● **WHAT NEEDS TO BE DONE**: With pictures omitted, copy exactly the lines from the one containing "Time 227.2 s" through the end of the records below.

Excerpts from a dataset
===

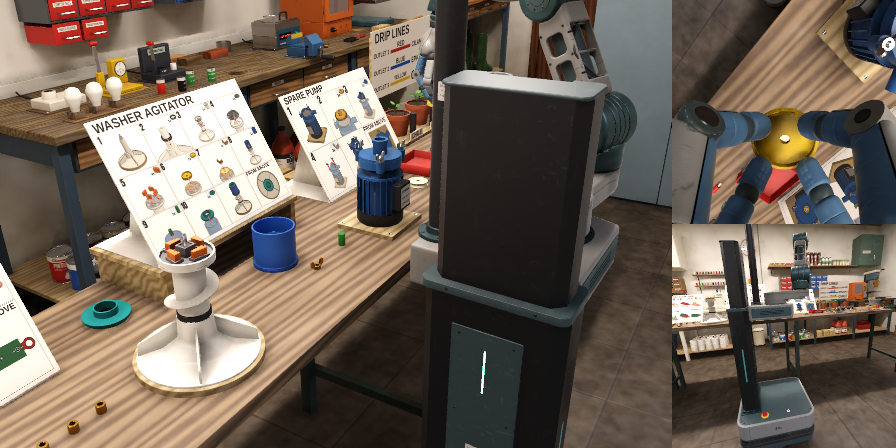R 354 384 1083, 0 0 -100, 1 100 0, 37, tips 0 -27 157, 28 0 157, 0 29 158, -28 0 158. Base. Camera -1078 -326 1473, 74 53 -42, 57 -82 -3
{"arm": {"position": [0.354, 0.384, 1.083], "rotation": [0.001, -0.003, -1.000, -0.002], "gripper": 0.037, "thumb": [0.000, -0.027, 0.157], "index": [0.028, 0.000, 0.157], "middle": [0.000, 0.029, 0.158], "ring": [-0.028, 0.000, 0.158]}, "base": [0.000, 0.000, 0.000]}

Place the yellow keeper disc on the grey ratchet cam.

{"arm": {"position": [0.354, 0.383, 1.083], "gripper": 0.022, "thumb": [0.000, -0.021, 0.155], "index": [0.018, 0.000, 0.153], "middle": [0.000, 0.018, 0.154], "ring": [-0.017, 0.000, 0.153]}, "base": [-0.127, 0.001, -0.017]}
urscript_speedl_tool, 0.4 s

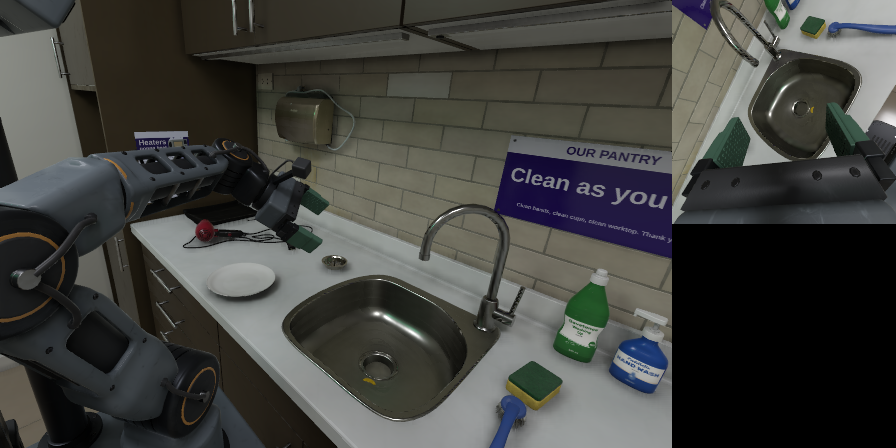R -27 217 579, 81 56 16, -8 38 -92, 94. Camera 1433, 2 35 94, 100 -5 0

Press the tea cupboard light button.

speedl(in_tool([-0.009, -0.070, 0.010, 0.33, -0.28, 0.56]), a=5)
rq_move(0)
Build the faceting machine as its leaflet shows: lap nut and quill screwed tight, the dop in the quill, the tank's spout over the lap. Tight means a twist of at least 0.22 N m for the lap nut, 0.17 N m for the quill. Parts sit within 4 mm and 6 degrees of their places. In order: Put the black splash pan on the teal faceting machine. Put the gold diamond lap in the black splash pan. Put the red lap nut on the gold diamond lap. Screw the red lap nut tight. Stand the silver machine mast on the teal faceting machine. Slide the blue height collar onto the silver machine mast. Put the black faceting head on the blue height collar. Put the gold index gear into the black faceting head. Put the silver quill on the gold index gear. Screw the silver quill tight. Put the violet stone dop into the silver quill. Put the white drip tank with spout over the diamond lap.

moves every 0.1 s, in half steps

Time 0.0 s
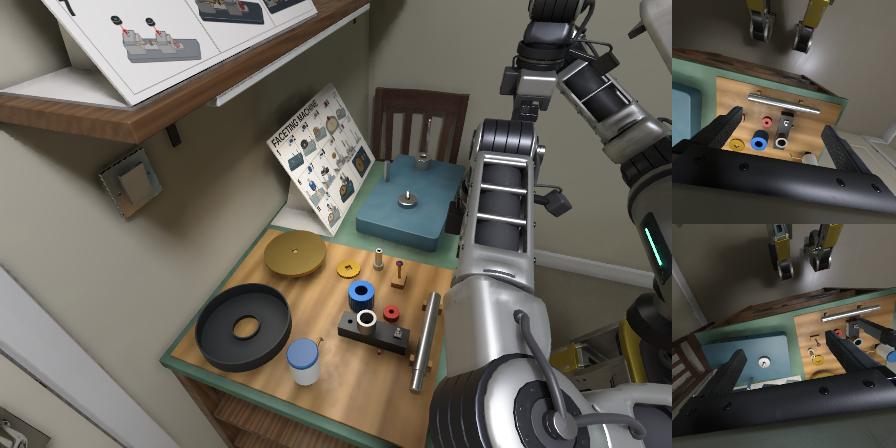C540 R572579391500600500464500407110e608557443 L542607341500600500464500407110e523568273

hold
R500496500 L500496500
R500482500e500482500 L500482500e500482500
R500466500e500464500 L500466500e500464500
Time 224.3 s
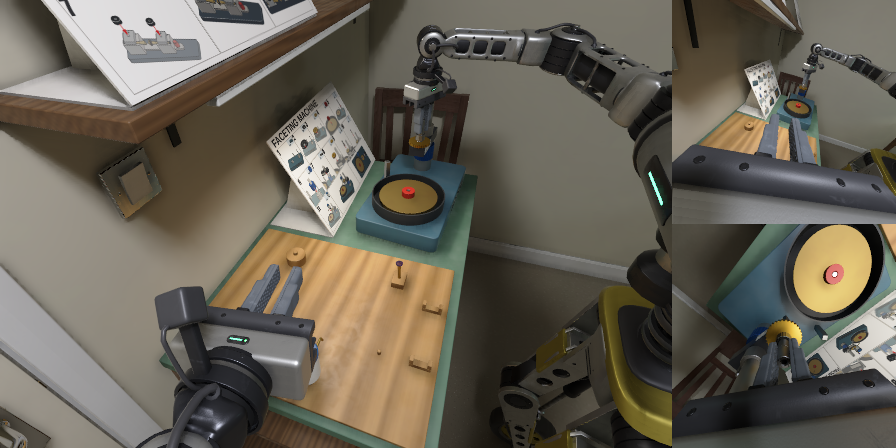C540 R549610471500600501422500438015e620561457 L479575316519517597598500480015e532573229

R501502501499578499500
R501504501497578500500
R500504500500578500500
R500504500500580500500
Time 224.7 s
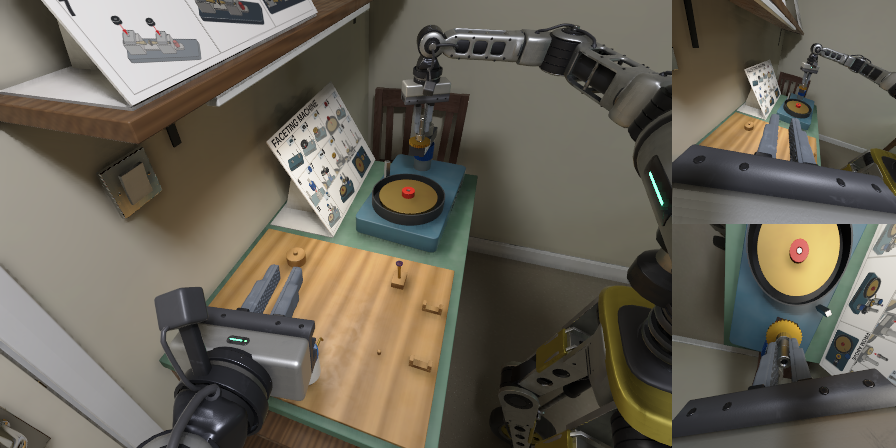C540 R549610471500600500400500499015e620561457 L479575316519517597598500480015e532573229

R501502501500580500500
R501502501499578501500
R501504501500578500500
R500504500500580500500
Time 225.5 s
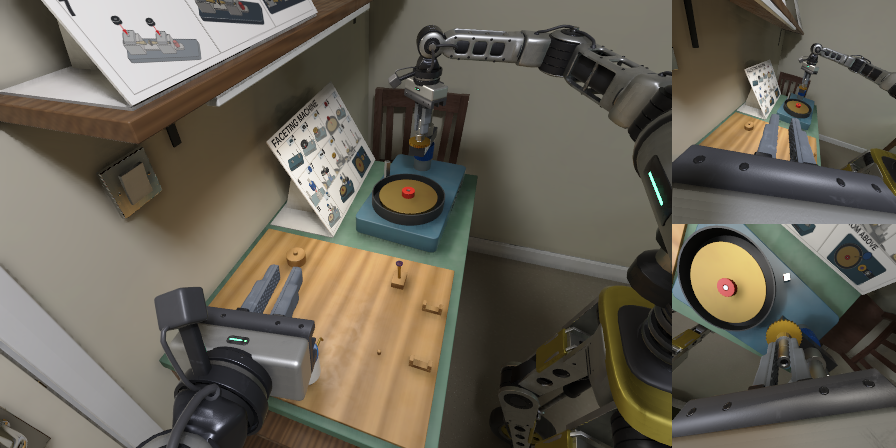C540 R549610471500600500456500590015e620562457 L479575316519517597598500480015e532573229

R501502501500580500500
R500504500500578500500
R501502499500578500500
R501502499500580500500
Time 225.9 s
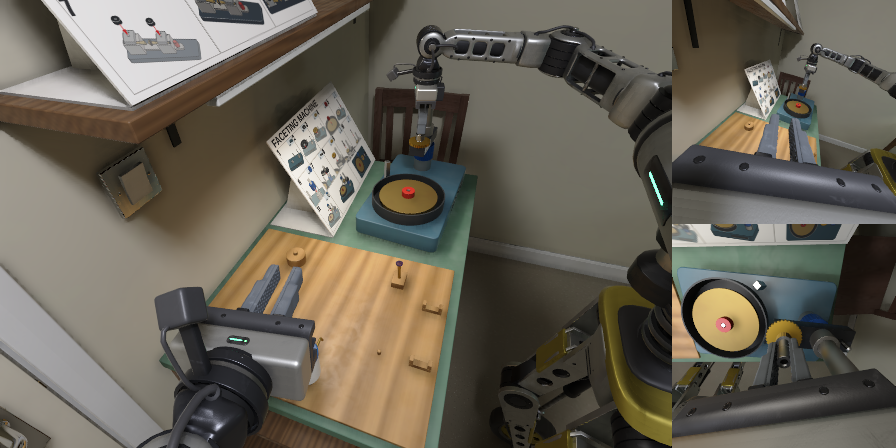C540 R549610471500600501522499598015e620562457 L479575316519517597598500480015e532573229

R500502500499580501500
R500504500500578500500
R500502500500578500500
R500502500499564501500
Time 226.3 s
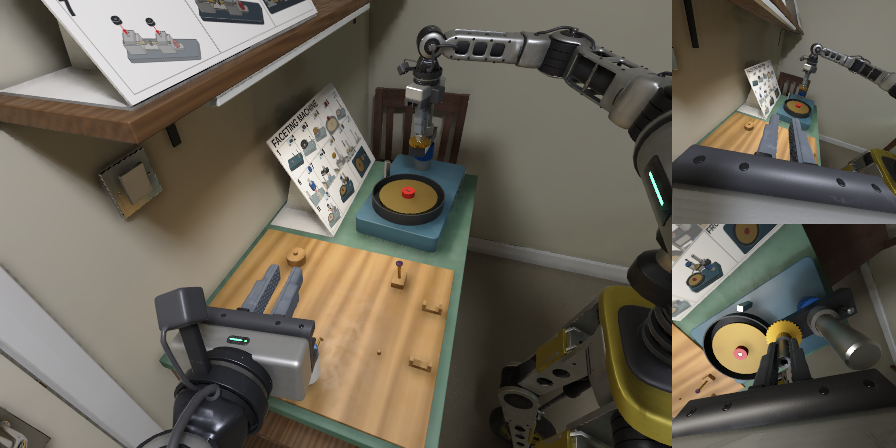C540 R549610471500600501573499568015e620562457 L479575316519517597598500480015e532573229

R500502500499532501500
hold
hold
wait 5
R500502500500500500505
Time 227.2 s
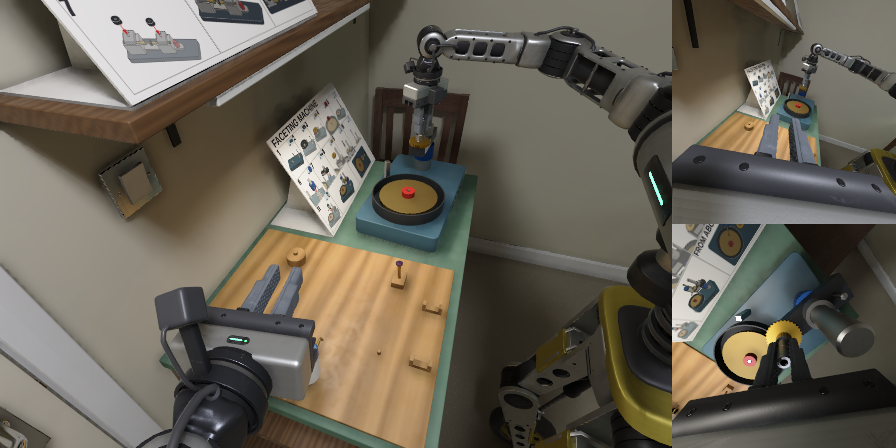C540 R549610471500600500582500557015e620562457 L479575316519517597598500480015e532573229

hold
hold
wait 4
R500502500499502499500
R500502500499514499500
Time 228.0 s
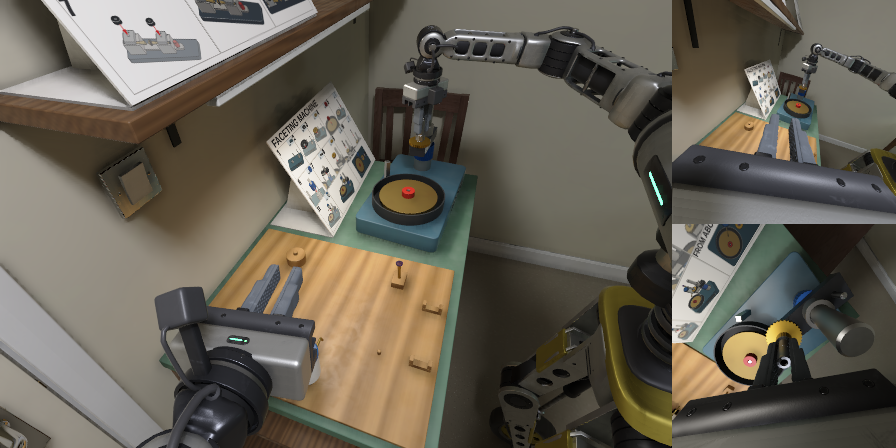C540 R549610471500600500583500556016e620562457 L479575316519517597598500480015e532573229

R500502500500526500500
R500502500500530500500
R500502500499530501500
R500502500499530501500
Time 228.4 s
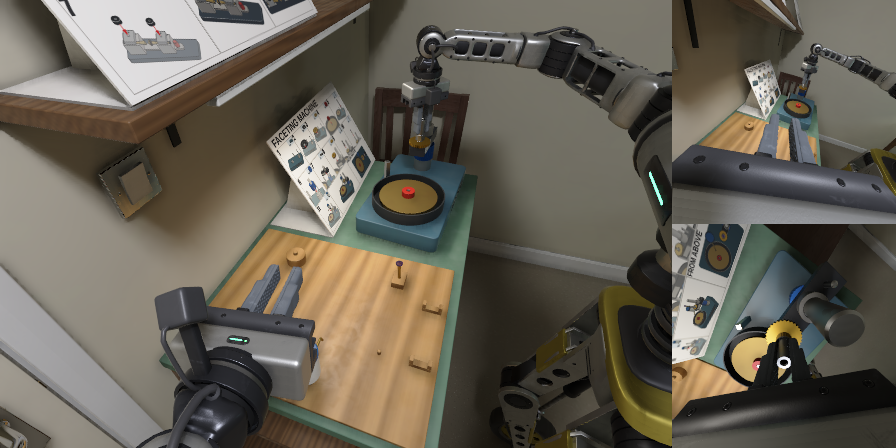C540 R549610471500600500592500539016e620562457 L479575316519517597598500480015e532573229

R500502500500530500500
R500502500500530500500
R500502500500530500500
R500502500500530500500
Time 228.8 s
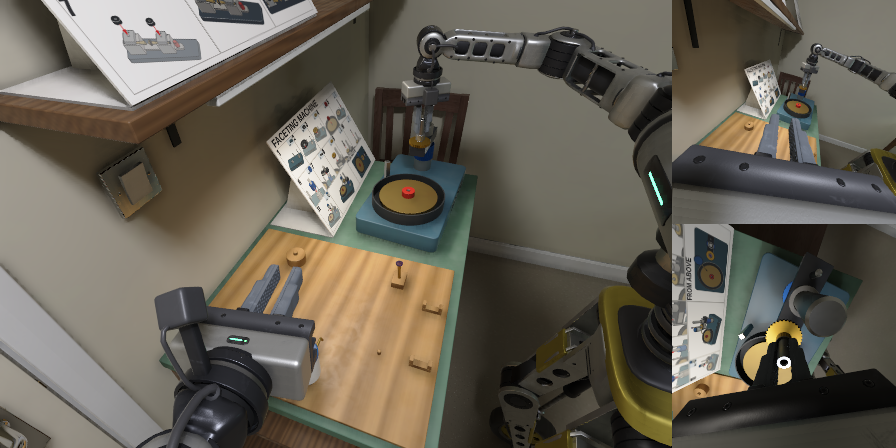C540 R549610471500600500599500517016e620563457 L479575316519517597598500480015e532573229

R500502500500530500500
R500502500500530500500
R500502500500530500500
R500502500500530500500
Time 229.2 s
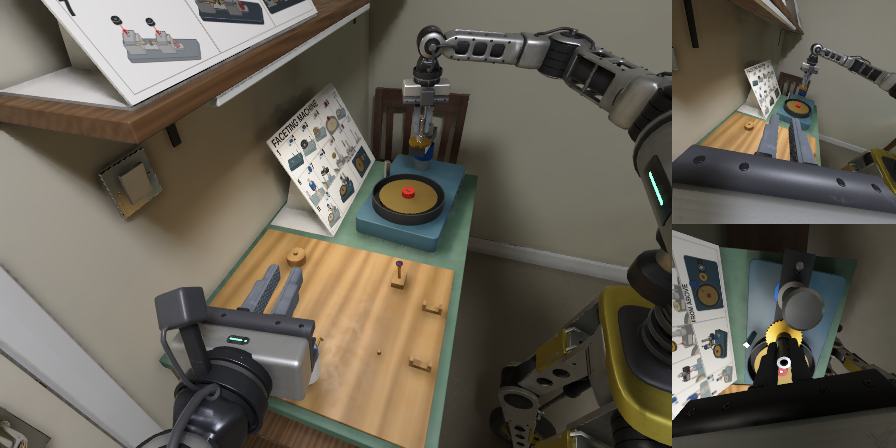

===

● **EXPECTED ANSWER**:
Time 227.2 s
C540 R549610471500600500582500557015e620562457 L479575316519517597598500480015e532573229

hold
hold
wait 4
R500502500499502499500
R500502500499514499500
Time 228.0 s
C540 R549610471500600500583500556016e620562457 L479575316519517597598500480015e532573229

R500502500500526500500
R500502500500530500500
R500502500499530501500
R500502500499530501500
Time 228.4 s
C540 R549610471500600500592500539016e620562457 L479575316519517597598500480015e532573229

R500502500500530500500
R500502500500530500500
R500502500500530500500
R500502500500530500500
Time 228.8 s
C540 R549610471500600500599500517016e620563457 L479575316519517597598500480015e532573229

R500502500500530500500
R500502500500530500500
R500502500500530500500
R500502500500530500500
Time 229.2 s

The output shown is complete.